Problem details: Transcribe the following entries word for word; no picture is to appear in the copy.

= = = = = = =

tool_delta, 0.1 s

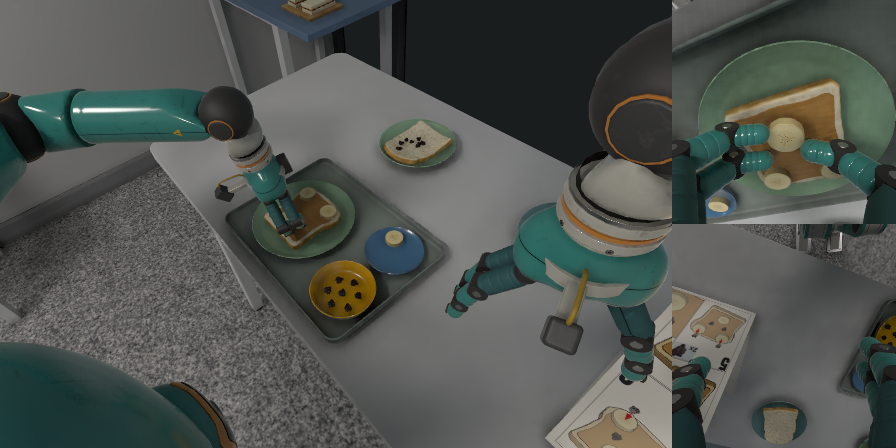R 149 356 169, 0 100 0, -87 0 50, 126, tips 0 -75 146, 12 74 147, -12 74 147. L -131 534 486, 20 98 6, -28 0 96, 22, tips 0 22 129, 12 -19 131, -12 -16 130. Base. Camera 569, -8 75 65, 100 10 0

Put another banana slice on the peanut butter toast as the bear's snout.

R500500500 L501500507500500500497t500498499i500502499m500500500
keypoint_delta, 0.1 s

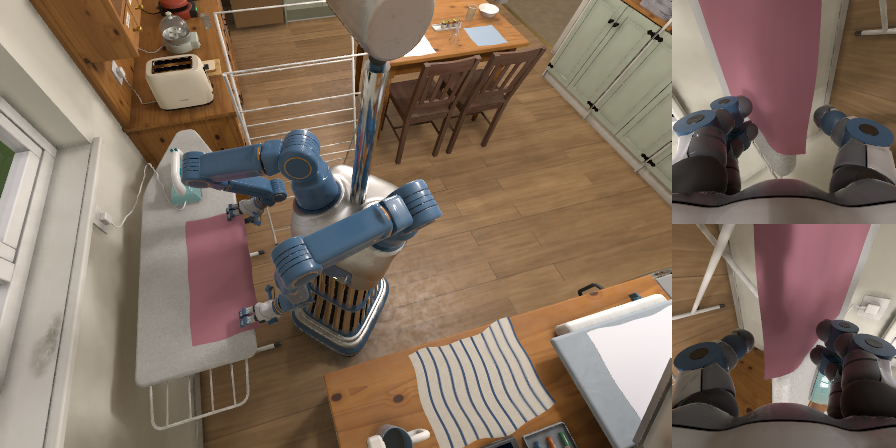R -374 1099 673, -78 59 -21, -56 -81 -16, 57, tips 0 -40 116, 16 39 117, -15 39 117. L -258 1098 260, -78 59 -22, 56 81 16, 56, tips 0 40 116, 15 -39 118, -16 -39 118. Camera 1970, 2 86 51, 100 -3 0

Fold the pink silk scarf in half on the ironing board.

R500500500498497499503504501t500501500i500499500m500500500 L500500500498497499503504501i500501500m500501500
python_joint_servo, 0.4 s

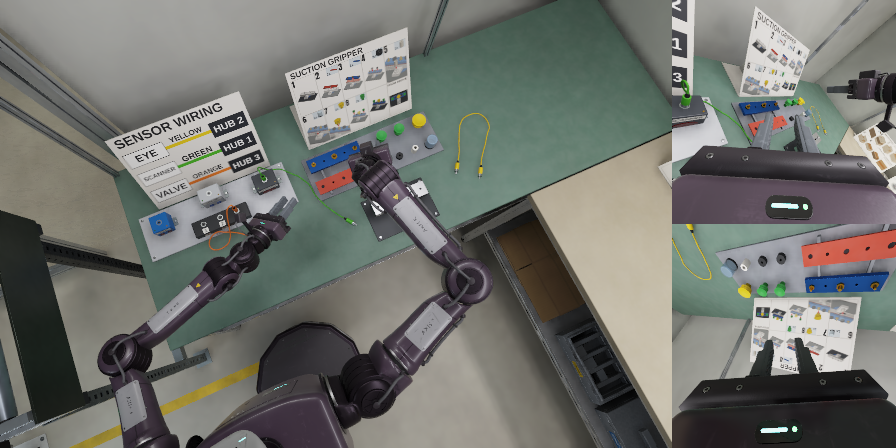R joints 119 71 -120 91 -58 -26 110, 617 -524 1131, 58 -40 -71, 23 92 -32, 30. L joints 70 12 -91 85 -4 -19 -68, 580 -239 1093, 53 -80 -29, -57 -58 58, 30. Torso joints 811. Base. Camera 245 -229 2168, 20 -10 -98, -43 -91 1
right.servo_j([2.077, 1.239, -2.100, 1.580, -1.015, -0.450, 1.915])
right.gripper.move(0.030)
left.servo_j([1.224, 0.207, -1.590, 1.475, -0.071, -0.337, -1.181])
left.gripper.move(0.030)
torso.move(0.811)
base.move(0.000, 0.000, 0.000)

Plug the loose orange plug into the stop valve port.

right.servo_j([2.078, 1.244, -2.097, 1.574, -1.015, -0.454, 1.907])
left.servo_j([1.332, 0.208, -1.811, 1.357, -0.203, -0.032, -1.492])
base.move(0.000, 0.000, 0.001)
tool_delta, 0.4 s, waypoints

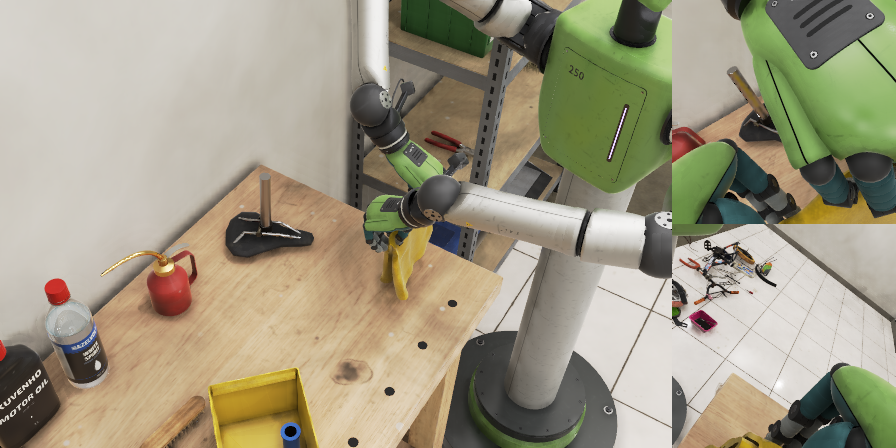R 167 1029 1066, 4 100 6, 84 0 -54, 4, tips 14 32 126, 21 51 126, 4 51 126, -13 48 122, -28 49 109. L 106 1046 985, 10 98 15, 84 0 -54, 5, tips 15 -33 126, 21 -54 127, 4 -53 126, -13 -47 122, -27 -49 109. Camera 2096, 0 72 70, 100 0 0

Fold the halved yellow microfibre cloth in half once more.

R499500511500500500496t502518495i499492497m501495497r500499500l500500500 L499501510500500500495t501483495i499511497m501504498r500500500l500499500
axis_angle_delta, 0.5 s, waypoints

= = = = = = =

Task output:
tool_delta, 0.1 s

R 149 356 169, 0 100 0, -87 0 50, 126, tips 0 -75 146, 12 74 147, -12 74 147. L -131 534 486, 20 98 6, -28 0 96, 22, tips 0 22 129, 12 -19 131, -12 -16 130. Base. Camera 569, -8 75 65, 100 10 0

Put another banana slice on the peanut butter toast as the bear's snout.

R500500500 L501500507500500500497t500498499i500502499m500500500
keypoint_delta, 0.1 s

R -374 1099 673, -78 59 -21, -56 -81 -16, 57, tips 0 -40 116, 16 39 117, -15 39 117. L -258 1098 260, -78 59 -22, 56 81 16, 56, tips 0 40 116, 15 -39 118, -16 -39 118. Camera 1970, 2 86 51, 100 -3 0

Fold the pink silk scarf in half on the ironing board.

R500500500498497499503504501t500501500i500499500m500500500 L500500500498497499503504501i500501500m500501500
python_joint_servo, 0.4 s

R joints 119 71 -120 91 -58 -26 110, 617 -524 1131, 58 -40 -71, 23 92 -32, 30. L joints 70 12 -91 85 -4 -19 -68, 580 -239 1093, 53 -80 -29, -57 -58 58, 30. Torso joints 811. Base. Camera 245 -229 2168, 20 -10 -98, -43 -91 1
right.servo_j([2.077, 1.239, -2.100, 1.580, -1.015, -0.450, 1.915])
right.gripper.move(0.030)
left.servo_j([1.224, 0.207, -1.590, 1.475, -0.071, -0.337, -1.181])
left.gripper.move(0.030)
torso.move(0.811)
base.move(0.000, 0.000, 0.000)

Plug the loose orange plug into the stop valve port.

right.servo_j([2.078, 1.244, -2.097, 1.574, -1.015, -0.454, 1.907])
left.servo_j([1.332, 0.208, -1.811, 1.357, -0.203, -0.032, -1.492])
base.move(0.000, 0.000, 0.001)
tool_delta, 0.4 s, waypoints

R 167 1029 1066, 4 100 6, 84 0 -54, 4, tips 14 32 126, 21 51 126, 4 51 126, -13 48 122, -28 49 109. L 106 1046 985, 10 98 15, 84 0 -54, 5, tips 15 -33 126, 21 -54 127, 4 -53 126, -13 -47 122, -27 -49 109. Camera 2096, 0 72 70, 100 0 0

Fold the halved yellow microfibre cloth in half once more.

R499500511500500500496t502518495i499492497m501495497r500499500l500500500 L499501510500500500495t501483495i499511497m501504498r500500500l500499500
axis_angle_delta, 0.5 s, waypoints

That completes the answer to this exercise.